1. Pickle: Python Native Serialization

pickle serializes Python objects to binary format:

import pickle

# Serialize
data = {'name': 'Alice', 'age': 30, 'scores': [85, 90, 88]}
with open('data.pkl', 'wb') as f:
    pickle.dump(data, f)

# Deserialize
with open('data.pkl', 'rb') as f:
    loaded_data = pickle.load(f)
print(loaded_data)  # {'name': 'Alice', 'age': 30, 'scores': [85, 90, 88]}

# In-memory serialization
serialized = pickle.dumps(data)
loaded = pickle.loads(serialized)

Security Warning: Only unpickle data from trusted sources—pickle can execute arbitrary code!

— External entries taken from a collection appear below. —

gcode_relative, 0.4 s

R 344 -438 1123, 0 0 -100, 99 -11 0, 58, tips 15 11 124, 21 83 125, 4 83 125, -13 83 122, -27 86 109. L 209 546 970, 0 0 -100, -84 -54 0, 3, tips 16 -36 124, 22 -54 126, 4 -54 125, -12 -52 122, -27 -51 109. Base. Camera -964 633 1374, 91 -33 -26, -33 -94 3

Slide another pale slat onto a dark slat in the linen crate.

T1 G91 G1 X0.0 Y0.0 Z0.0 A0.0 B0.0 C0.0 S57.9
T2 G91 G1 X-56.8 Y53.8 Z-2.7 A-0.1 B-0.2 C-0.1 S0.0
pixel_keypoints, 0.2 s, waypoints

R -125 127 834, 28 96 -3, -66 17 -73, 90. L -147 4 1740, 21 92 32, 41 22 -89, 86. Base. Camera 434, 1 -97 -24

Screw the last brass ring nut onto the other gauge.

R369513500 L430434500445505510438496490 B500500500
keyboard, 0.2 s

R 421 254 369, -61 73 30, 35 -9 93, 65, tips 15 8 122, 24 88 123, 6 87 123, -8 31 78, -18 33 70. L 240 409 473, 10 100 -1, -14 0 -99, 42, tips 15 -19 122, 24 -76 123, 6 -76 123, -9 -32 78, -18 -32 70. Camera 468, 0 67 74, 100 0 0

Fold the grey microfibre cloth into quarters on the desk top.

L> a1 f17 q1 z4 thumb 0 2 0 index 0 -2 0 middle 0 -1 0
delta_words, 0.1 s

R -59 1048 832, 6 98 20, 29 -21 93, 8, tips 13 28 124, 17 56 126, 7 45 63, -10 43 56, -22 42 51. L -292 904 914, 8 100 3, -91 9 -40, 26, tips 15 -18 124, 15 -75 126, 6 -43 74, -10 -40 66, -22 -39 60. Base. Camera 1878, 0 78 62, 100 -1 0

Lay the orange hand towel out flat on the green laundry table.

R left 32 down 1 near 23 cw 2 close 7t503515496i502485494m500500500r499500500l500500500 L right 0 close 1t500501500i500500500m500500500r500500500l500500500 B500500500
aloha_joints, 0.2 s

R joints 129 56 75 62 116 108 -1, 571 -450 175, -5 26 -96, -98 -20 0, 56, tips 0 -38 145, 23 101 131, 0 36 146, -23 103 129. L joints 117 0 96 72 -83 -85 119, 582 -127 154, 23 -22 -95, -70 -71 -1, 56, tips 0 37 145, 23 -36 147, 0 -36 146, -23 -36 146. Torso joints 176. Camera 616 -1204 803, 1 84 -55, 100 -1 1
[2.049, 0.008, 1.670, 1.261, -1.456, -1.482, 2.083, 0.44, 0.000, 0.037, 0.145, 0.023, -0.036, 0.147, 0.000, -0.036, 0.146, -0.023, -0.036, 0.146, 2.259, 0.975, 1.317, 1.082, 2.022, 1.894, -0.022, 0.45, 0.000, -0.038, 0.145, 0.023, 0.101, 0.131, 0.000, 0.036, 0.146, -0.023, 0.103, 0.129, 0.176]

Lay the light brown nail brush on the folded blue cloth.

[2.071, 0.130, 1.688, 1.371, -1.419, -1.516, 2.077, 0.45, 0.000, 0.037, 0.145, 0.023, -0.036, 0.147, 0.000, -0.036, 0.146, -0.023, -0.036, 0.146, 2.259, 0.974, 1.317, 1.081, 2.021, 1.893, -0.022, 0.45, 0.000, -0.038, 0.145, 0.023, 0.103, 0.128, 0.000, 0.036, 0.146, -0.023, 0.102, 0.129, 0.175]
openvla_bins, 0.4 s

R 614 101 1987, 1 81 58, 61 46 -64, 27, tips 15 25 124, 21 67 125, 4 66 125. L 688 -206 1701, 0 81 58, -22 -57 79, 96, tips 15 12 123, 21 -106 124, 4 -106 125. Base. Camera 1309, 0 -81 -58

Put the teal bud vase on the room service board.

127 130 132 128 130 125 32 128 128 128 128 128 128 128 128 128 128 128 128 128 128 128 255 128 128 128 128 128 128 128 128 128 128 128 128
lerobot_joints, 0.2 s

2. JSON: Text-Based Serialization

JSON is human-readable and language-agnostic:

import json

# Serialize
data = {'name': 'Alice', 'age': 30, 'scores': [85, 90, 88]}
json_str = json.dumps(data)
print(json_str)  # {"name": "Alice", "age": 30, "scores": [85, 90, 88]}

# Deserialize
loaded = json.loads(json_str)
print(loaded)  # {'name': 'Alice', 'age': 30, 'scores': [85, 90, 88]}

# With files
with open('data.json', 'w') as f:
    json.dump(data, f, indent=2)  # Pretty print

with open('data.json', 'r') as f:
    loaded = json.load(f)
Custom JSON Encoders
import json
from datetime import datetime

class DateTimeEncoder(json.JSONEncoder):
    def default(self, obj):
        if isinstance(obj, datetime):
            return obj.isoformat()
        return super().default(obj)

data = {'timestamp': datetime.now()}
json_str = json.dumps(data, cls=DateTimeEncoder)
print(json_str)  # {"timestamp": "2023-12-25T10:30:45.123456"}

3. Advanced Serialization

Protocol Buffers (protobuf)
# Requires: pip install protobuf
# Define schema in .proto file, then:
# protoc --python_out=. schema.proto

# import schema_pb2
# message = schema_pb2.Person()
# message.name = "Alice"
# message.age = 30
# serialized = message.SerializeToString()
MessagePack: Binary JSON
# Requires: pip install msgpack
import msgpack

data = {'name': 'Alice', 'age': 30}
packed = msgpack.packb(data)
unpacked = msgpack.unpackb(packed)
print(unpacked)  # {'name': 'Alice', 'age': 30}

4. Serialization with Dataclasses

from dataclasses import dataclass, asdict
import json

@dataclass
class Person:
    name: str
    age: int
    scores: list

p = Person('Alice', 30, [85, 90, 88])

# Convert to dict
data = asdict(p)
json_str = json.dumps(data)

# From JSON
loaded_dict = json.loads(json_str)
p2 = Person(**loaded_dict)

5. Best Practices and Pitfalls

  • JSON: Use for human-readable, cross-language data.
  • Pickle: Use for Python-only, trusted data.
  • Security: Never unpickle untrusted data.
  • Pitfalls:

    • Pickle version compatibility—use same Python version.
    • JSON doesn't support all Python types—use custom encoders.
    • Large objects—consider streaming or chunking.
    • Circular references—handle with custom serializers.
  • Performance: Pickle is faster; JSON is more portable.